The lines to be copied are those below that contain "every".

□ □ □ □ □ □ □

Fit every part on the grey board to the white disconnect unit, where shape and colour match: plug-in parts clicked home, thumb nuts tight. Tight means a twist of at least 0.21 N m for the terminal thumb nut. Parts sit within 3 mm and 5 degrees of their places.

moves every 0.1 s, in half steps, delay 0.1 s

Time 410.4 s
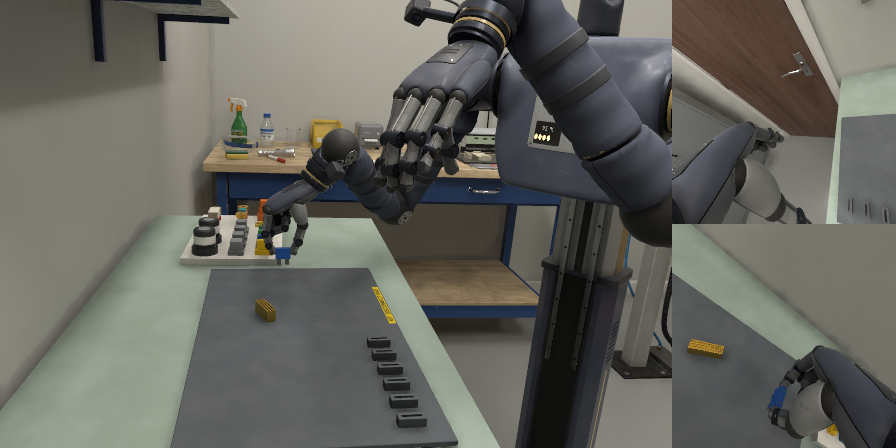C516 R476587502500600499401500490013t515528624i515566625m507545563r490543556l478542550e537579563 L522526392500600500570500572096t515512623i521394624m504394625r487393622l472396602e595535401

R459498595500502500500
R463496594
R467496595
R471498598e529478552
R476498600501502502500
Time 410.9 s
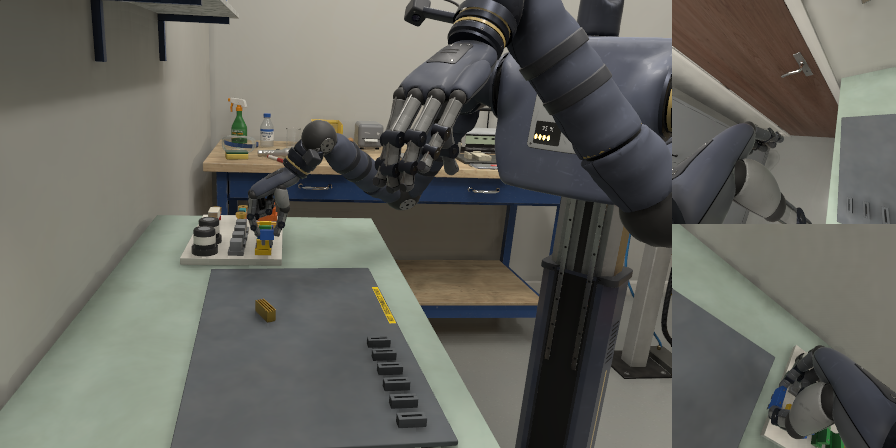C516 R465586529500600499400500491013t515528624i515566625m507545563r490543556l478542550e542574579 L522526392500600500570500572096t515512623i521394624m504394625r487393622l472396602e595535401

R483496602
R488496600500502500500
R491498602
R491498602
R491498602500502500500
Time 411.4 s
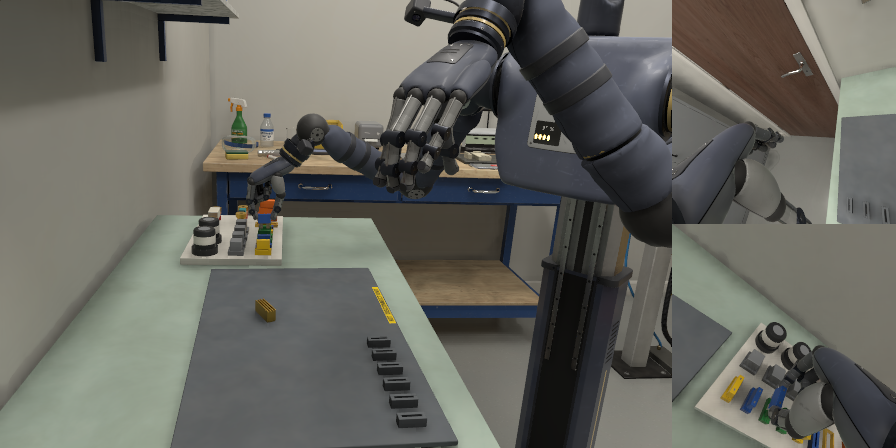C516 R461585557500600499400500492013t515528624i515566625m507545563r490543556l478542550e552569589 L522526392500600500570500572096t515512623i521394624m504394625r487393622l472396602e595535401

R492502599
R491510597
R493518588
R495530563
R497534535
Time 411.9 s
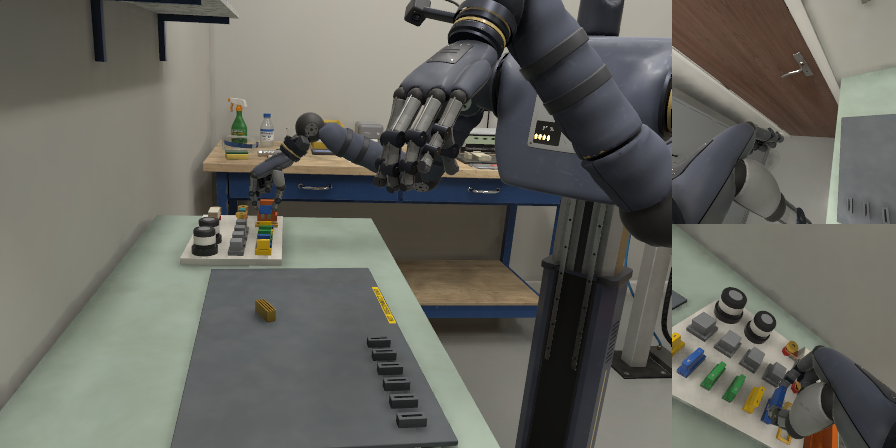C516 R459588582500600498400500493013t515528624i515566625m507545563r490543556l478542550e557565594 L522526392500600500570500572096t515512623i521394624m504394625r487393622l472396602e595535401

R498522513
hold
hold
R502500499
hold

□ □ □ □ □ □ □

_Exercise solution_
Fit every part on the grey board to the white disconnect unit, where shape and colour match: plug-in parts clicked home, thumb nuts tight. Tight means a twist of at least 0.21 N m for the terminal thumb nut. Parts sit within 3 mm and 5 degrees of their places.
moves every 0.1 s, in half steps, delay 0.1 s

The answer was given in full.